Shared helpers for block-comment processors (e.g., CSS/JS C-style).

Processors define block-comment delimiter attributes, usually during construction: * block_prefix: the opening delimiter (e.g., /* or <!--). * block_suffix: the closing delimiter (e.g., */ or -->).

The helpers here are intentionally minimal; they can be expanded as we migrate concrete processors and spot duplication opportunities.

is_block_prefix

is_block_prefix(line)

Return True if line is block prefix, ignoring spaces/tabs and EOLs.

Returns True if line equals the configured block prefix, ignoring only spaces/tabs and EOLs.

Affix equality ignores incidental surrounding spaces; blank collapsing is not performed here. We intentionally do not use str.strip() because it removes all Unicode whitespace (e.g., form-feed), which should remain significant for affix equality.

Parameters:

Name Type Description Default
line str

The line to check.

required

Returns:

Type Description
bool

True if line equals the configured block prefix, else False.

Source code in src/topmark/processors/mixins.py
def is_block_prefix(self, line: str) -> bool:
    """Return True if line is block prefix, ignoring spaces/tabs and EOLs.

    Returns True if `line` equals the configured block prefix,
    ignoring only spaces/tabs and EOLs.

    Affix equality ignores incidental surrounding spaces;
    blank collapsing is not performed here. We intentionally do *not* use
    `str.strip()` because it removes all Unicode whitespace (e.g., form-feed),
    which should remain significant for affix equality.

    Args:
        line: The line to check.

    Returns:
        True if `line` equals the configured block prefix, else False.
    """
    return _equals_affix_ignoring_space_tab(line, self.block_prefix or "")

is_block_suffix

is_block_suffix(line)

Return True if line is block suffix, ignoring spaces/tabs and EOLs.

Returns True if line equals the configured block suffix, ignoring only spaces/tabs and EOLs.

Affix equality ignores incidental surrounding spaces; blank collapsing is not performed here. We intentionally do not use str.strip() because it removes all Unicode whitespace (e.g., form-feed), which should remain significant for affix equality.

Parameters:

Name Type Description Default
line str

The line to check.

required

Returns:

Type Description
bool

True if line equals the configured block suffix, else False.

Source code in src/topmark/processors/mixins.py
def is_block_suffix(self, line: str) -> bool:
    """Return True if line is block suffix, ignoring spaces/tabs and EOLs.

    Returns True if `line` equals the configured block suffix,
    ignoring only spaces/tabs and EOLs.

    Affix equality ignores incidental surrounding spaces;
    blank collapsing is not performed here. We intentionally do *not* use
    `str.strip()` because it removes all Unicode whitespace (e.g., form-feed),
    which should remain significant for affix equality.

    Args:
        line: The line to check.

    Returns:
        True if `line` equals the configured block suffix, else False.
    """
    return _equals_affix_ignoring_space_tab(line, self.block_suffix or "")

render_block_line

render_block_line(payload)

Render a content line inside a block (identity for now).
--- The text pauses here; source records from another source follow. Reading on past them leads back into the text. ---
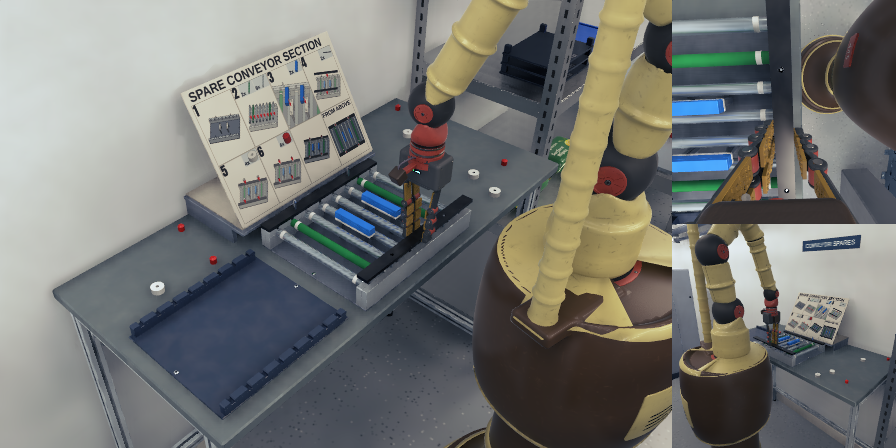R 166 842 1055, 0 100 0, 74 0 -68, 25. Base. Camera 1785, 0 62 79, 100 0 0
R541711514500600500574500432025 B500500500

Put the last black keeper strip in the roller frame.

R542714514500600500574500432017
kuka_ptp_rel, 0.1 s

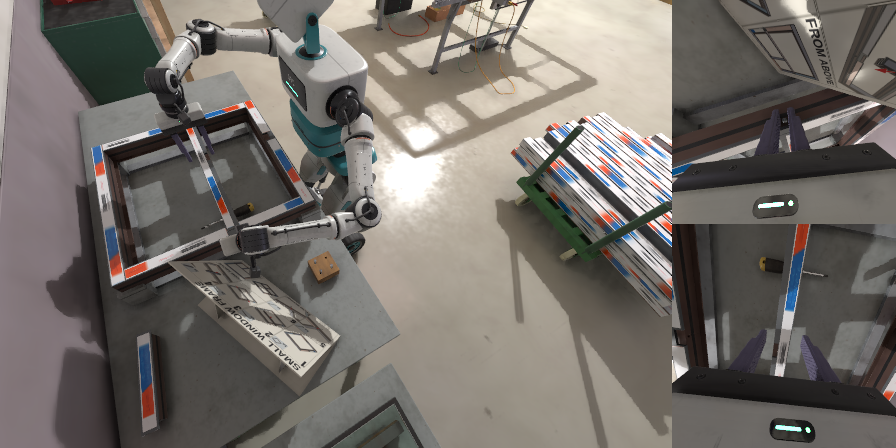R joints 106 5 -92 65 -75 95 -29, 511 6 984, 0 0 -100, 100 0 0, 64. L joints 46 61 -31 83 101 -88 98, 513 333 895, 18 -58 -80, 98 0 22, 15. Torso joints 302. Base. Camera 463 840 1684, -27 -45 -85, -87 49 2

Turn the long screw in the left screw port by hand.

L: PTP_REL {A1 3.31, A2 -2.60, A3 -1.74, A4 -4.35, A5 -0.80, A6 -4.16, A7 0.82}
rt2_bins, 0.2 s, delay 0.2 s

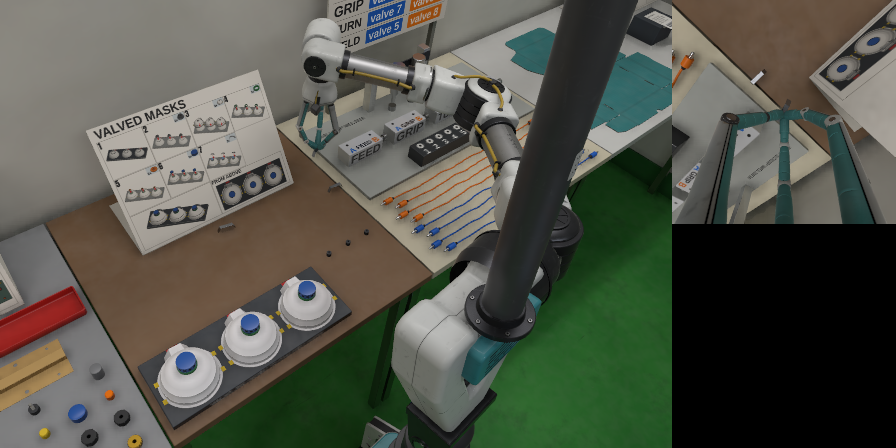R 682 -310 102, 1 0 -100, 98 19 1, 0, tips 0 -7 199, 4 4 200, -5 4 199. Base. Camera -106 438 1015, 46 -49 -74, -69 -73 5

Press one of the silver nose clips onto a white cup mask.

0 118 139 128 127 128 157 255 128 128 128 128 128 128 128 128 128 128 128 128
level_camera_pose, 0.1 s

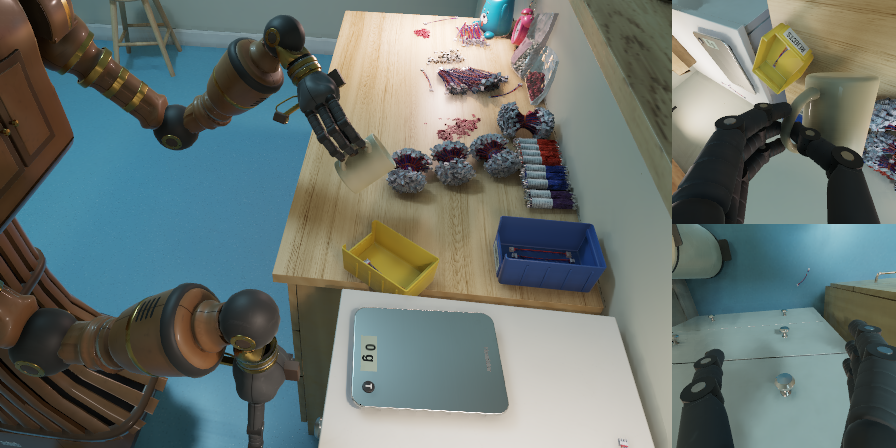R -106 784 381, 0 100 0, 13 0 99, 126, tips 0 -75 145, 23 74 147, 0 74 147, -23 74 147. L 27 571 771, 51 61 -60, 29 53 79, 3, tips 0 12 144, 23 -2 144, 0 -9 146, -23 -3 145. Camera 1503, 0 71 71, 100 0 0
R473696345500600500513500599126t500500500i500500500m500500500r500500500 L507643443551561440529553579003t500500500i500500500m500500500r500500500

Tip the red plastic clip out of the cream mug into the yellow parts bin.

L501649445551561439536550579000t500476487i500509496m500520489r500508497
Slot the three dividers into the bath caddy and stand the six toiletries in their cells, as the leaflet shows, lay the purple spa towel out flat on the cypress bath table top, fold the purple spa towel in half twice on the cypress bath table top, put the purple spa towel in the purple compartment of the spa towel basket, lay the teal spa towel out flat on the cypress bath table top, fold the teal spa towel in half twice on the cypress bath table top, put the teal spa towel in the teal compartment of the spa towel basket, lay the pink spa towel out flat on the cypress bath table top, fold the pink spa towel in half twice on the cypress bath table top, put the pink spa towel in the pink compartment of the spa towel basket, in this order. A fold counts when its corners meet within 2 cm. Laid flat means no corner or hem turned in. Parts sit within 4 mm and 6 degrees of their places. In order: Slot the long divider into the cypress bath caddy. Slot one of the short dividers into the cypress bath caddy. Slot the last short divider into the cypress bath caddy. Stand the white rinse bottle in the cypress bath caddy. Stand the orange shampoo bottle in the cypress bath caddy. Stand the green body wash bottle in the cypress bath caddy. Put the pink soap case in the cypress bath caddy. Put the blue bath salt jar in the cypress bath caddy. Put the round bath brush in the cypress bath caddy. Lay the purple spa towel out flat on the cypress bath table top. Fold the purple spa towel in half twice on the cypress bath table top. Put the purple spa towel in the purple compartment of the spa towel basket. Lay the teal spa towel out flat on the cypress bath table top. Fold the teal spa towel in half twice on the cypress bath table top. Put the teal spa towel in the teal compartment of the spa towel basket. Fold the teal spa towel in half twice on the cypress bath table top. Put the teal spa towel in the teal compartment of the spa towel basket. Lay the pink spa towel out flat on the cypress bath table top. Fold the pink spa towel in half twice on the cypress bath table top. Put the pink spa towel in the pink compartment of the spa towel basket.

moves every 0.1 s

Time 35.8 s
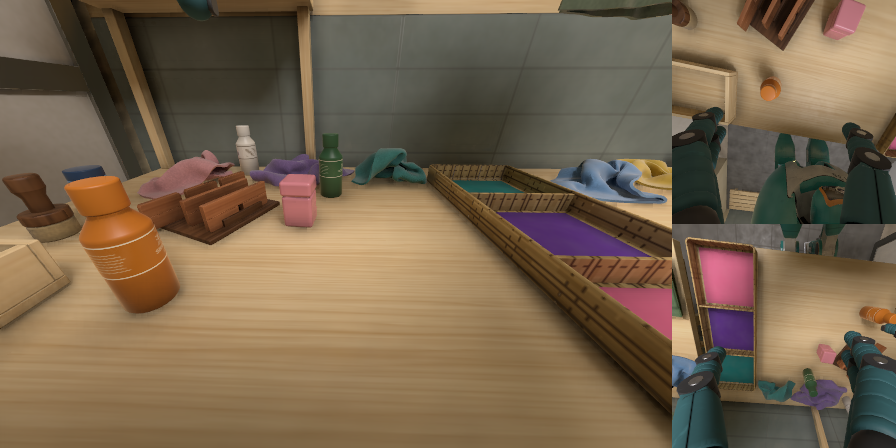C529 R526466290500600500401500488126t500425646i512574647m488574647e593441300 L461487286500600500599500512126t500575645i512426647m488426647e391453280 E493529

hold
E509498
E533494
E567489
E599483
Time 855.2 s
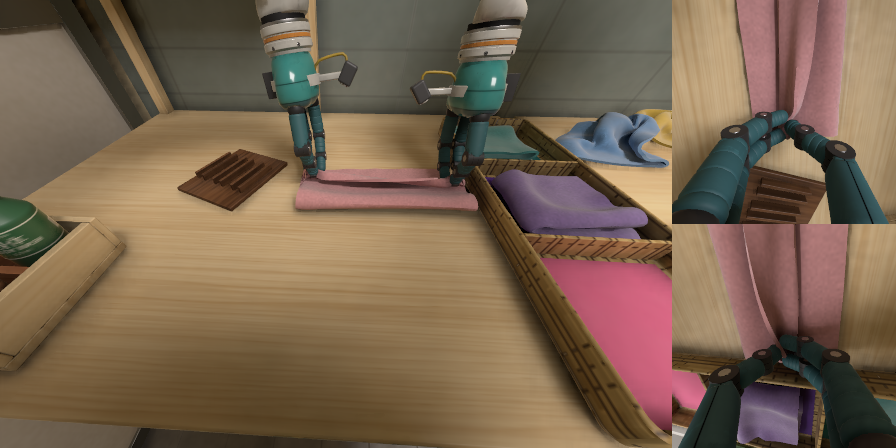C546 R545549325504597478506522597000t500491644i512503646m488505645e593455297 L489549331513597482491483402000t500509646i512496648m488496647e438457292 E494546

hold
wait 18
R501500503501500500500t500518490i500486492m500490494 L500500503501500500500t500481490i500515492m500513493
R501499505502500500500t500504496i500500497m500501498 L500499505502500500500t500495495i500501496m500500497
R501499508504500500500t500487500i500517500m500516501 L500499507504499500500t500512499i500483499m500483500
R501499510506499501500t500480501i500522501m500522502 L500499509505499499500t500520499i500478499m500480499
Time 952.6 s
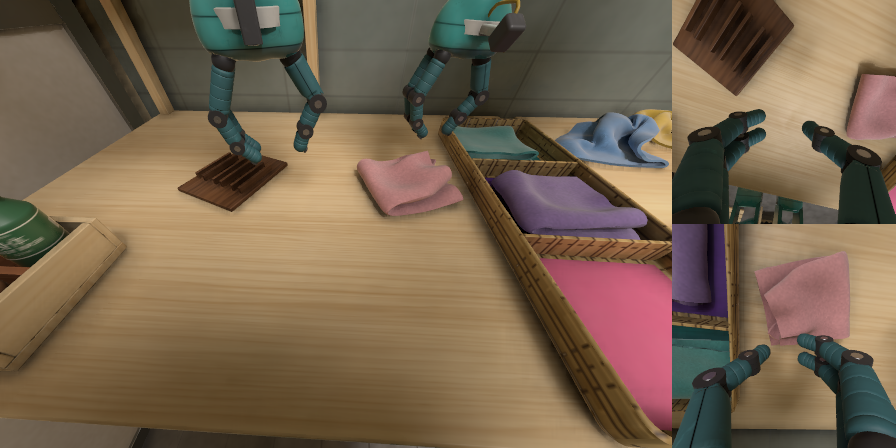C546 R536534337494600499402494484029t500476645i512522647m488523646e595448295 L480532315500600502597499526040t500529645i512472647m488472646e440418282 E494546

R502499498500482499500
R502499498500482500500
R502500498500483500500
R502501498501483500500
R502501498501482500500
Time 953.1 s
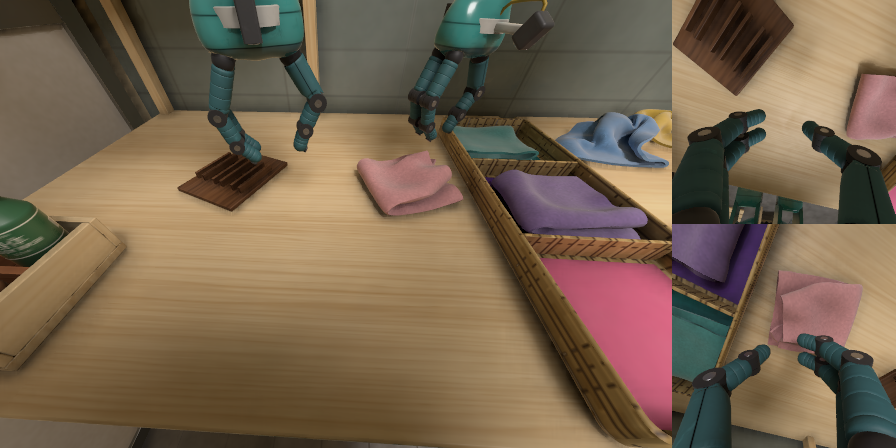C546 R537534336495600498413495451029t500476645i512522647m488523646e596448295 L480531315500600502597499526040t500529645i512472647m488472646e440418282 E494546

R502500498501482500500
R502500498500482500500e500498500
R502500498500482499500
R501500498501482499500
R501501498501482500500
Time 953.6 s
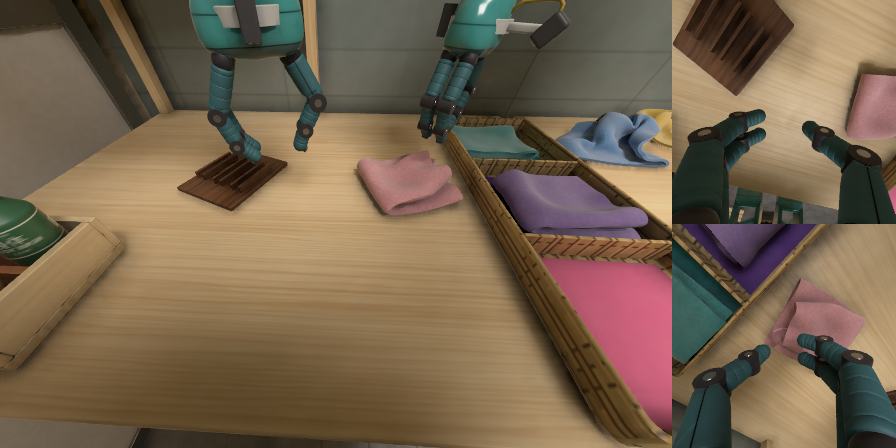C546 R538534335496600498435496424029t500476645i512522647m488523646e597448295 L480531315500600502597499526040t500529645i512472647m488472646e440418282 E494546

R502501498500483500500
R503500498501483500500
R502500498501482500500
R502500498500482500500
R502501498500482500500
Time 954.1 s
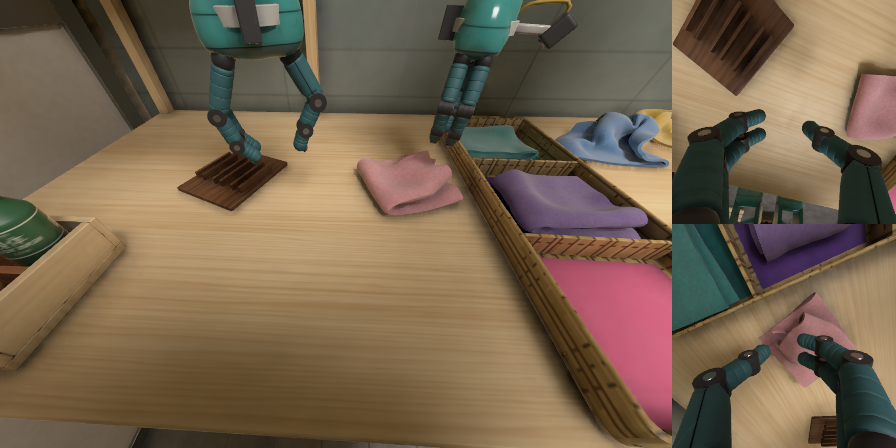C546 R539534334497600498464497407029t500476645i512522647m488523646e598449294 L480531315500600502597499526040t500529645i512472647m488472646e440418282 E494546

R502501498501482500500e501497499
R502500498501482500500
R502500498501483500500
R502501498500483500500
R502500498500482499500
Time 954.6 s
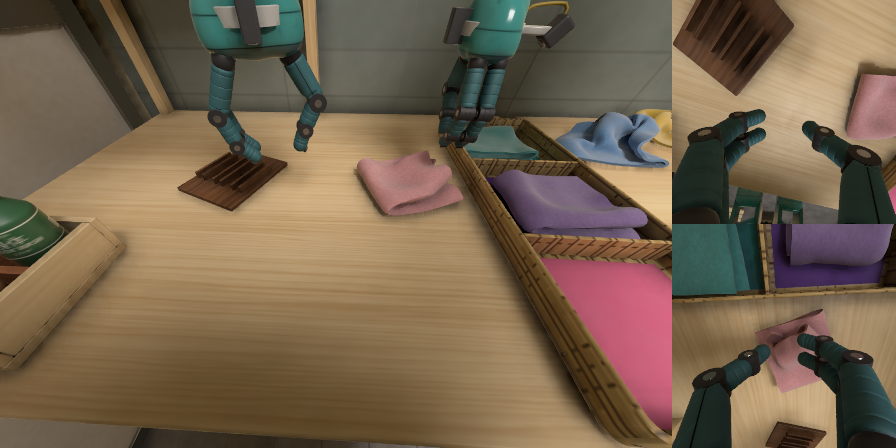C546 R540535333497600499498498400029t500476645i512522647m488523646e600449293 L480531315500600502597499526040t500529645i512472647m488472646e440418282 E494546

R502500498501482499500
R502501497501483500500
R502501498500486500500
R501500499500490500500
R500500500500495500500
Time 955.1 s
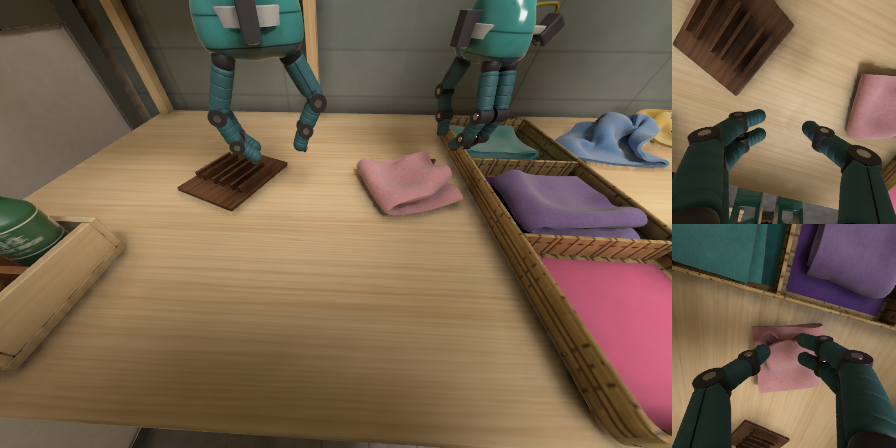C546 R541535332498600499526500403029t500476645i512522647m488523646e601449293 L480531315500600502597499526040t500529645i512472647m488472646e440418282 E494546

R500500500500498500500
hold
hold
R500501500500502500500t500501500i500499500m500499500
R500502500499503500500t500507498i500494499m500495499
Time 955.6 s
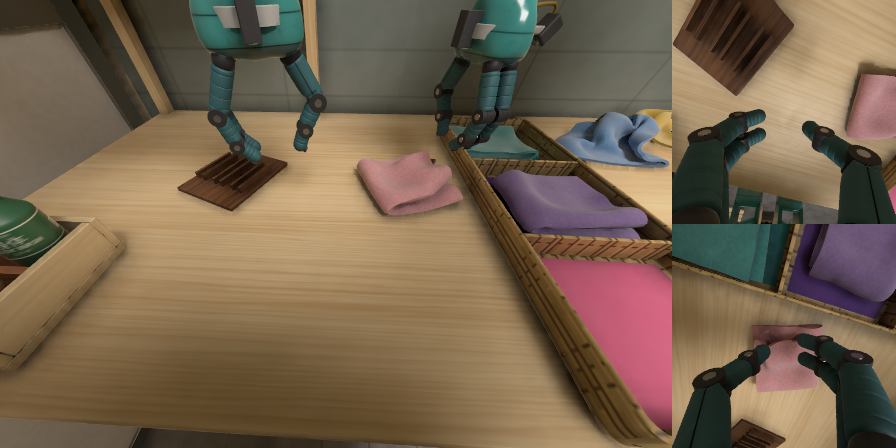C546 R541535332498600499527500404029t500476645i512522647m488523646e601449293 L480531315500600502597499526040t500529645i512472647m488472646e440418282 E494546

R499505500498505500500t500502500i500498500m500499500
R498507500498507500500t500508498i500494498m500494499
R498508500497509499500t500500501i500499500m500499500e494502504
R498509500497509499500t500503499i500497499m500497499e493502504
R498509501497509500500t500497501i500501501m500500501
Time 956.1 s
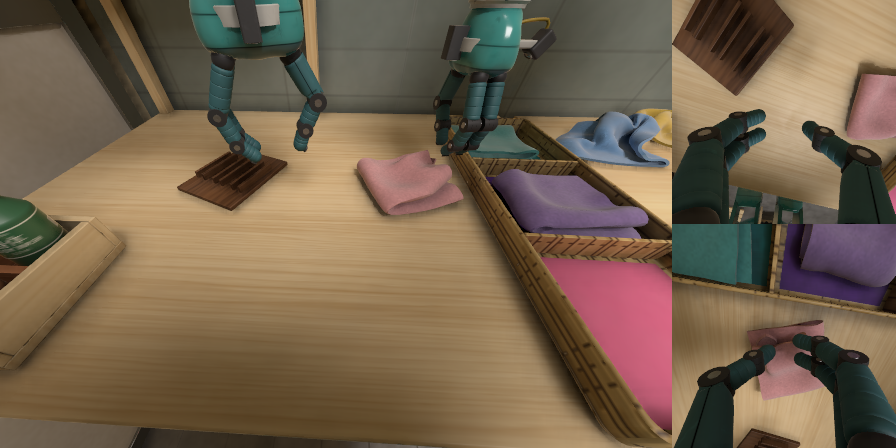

Source code in src/topmark/processors/mixins.py
def render_block_line(self, payload: str) -> str:
    """Render a content line inside a block (identity for now)."""
    return payload

ensure_block_padding

ensure_block_padding(rendered_lines, *, newline)

Ensure the block text ends with a newline.

Parameters:

Name Type Description Default
rendered_lines list[str]

Lines that compose the block (including delimiters).

required
newline str

Newline string to enforce at the end ("\n" or "\r\n").

required

Returns:

Type Description
list[str]

Possibly adjusted copy with a trailing newline present.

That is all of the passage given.